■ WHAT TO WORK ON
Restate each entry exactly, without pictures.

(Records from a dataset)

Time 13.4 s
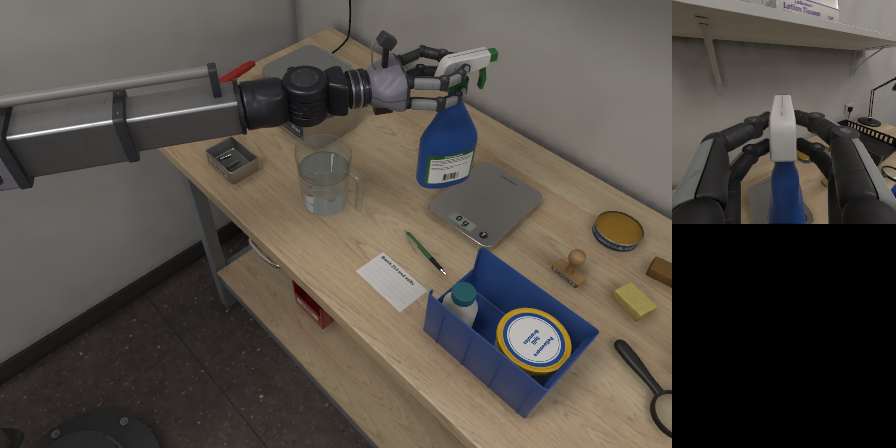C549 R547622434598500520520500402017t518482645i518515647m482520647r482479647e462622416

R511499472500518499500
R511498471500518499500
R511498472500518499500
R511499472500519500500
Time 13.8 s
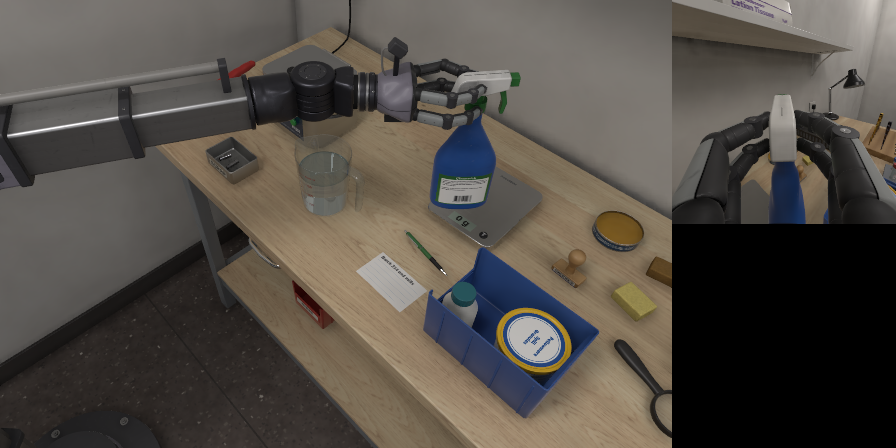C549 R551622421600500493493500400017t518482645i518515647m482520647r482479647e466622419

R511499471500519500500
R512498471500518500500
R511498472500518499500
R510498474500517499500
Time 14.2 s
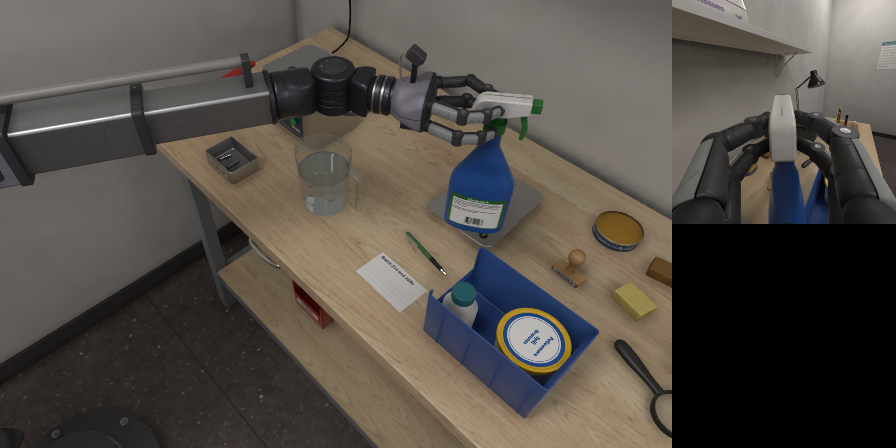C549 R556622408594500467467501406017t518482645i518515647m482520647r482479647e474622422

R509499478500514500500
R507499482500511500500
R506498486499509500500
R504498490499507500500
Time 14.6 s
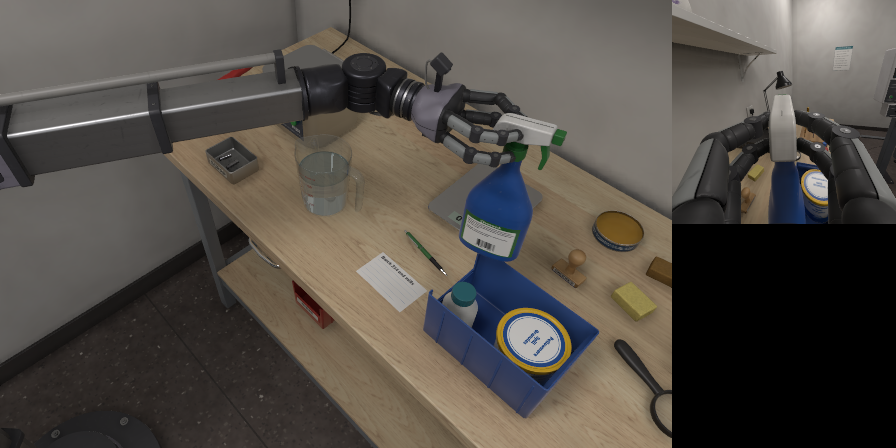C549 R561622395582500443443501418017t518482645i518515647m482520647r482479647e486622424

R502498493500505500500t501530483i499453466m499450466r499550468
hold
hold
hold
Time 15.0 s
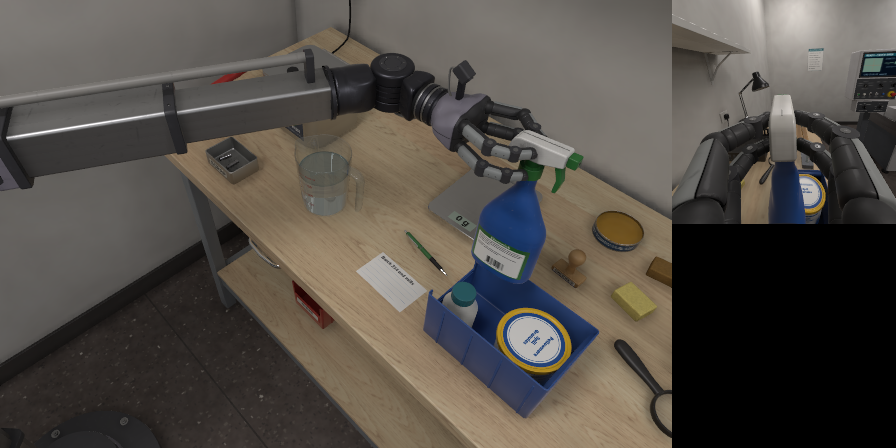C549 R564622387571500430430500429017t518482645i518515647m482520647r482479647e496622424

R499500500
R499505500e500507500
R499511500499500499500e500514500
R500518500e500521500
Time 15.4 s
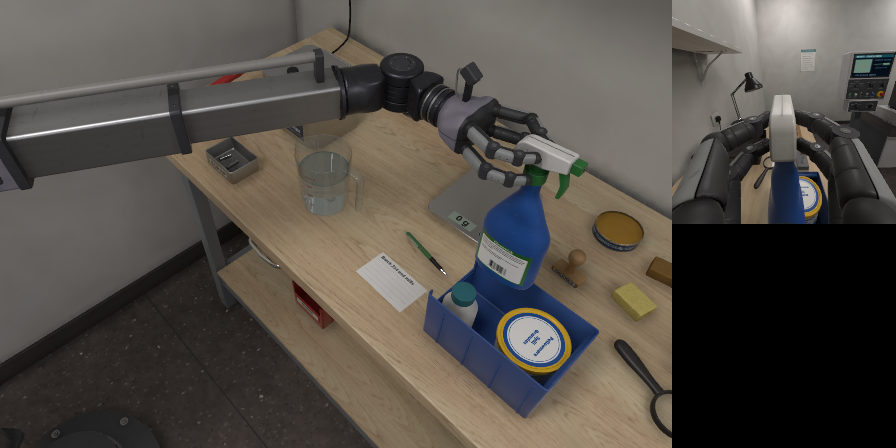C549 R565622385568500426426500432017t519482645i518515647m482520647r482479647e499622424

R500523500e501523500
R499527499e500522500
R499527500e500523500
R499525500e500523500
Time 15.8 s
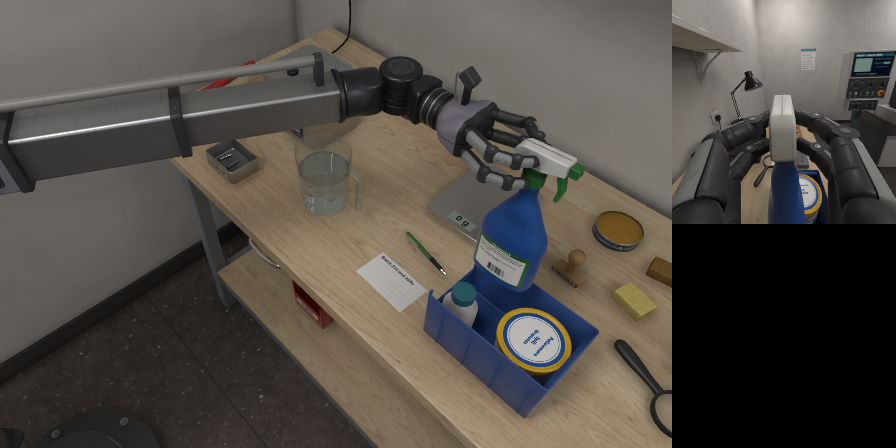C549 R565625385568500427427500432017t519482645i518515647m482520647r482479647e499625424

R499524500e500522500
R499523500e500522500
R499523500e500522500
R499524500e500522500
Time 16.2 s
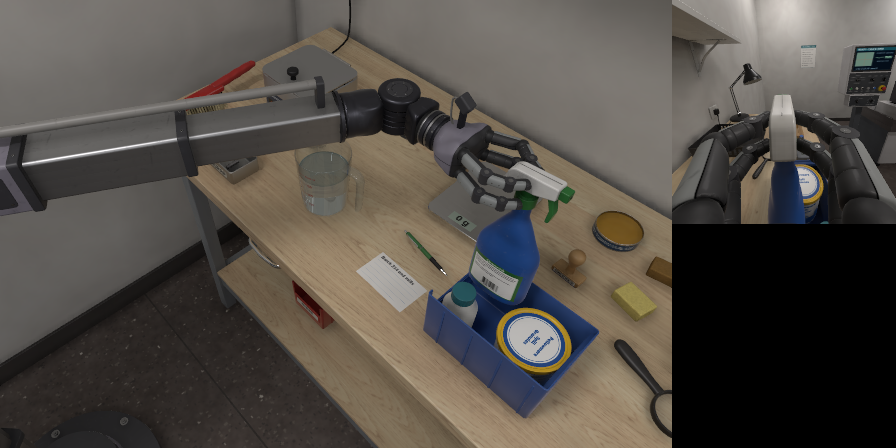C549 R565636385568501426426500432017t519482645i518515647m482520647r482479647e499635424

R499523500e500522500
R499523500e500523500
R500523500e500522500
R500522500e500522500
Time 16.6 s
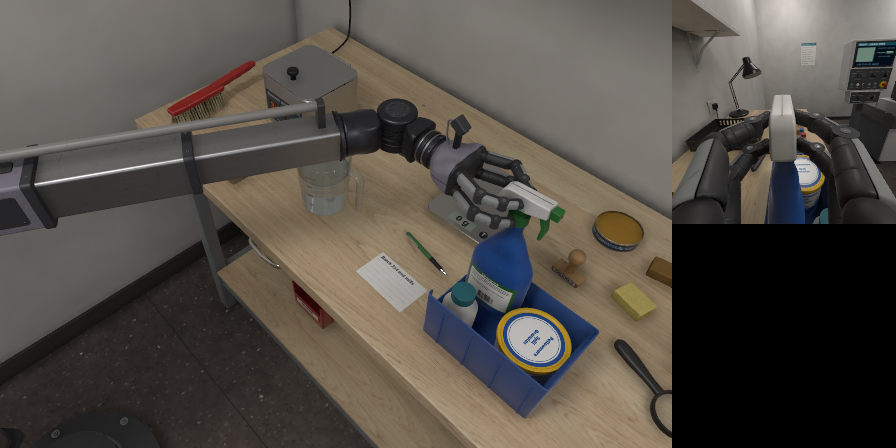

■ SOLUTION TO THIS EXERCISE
Time 13.4 s
C549 R547622434598500520520500402017t518482645i518515647m482520647r482479647e462622416

R511499472500518499500
R511498471500518499500
R511498472500518499500
R511499472500519500500
Time 13.8 s
C549 R551622421600500493493500400017t518482645i518515647m482520647r482479647e466622419

R511499471500519500500
R512498471500518500500
R511498472500518499500
R510498474500517499500
Time 14.2 s
C549 R556622408594500467467501406017t518482645i518515647m482520647r482479647e474622422

R509499478500514500500
R507499482500511500500
R506498486499509500500
R504498490499507500500
Time 14.6 s
C549 R561622395582500443443501418017t518482645i518515647m482520647r482479647e486622424

R502498493500505500500t501530483i499453466m499450466r499550468
hold
hold
hold
Time 15.0 s
C549 R564622387571500430430500429017t518482645i518515647m482520647r482479647e496622424

R499500500
R499505500e500507500
R499511500499500499500e500514500
R500518500e500521500
Time 15.4 s
C549 R565622385568500426426500432017t519482645i518515647m482520647r482479647e499622424

R500523500e501523500
R499527499e500522500
R499527500e500523500
R499525500e500523500
Time 15.8 s
C549 R565625385568500427427500432017t519482645i518515647m482520647r482479647e499625424

R499524500e500522500
R499523500e500522500
R499523500e500522500
R499524500e500522500
Time 16.2 s
C549 R565636385568501426426500432017t519482645i518515647m482520647r482479647e499635424

R499523500e500522500
R499523500e500523500
R500523500e500522500
R500522500e500522500
Time 16.6 s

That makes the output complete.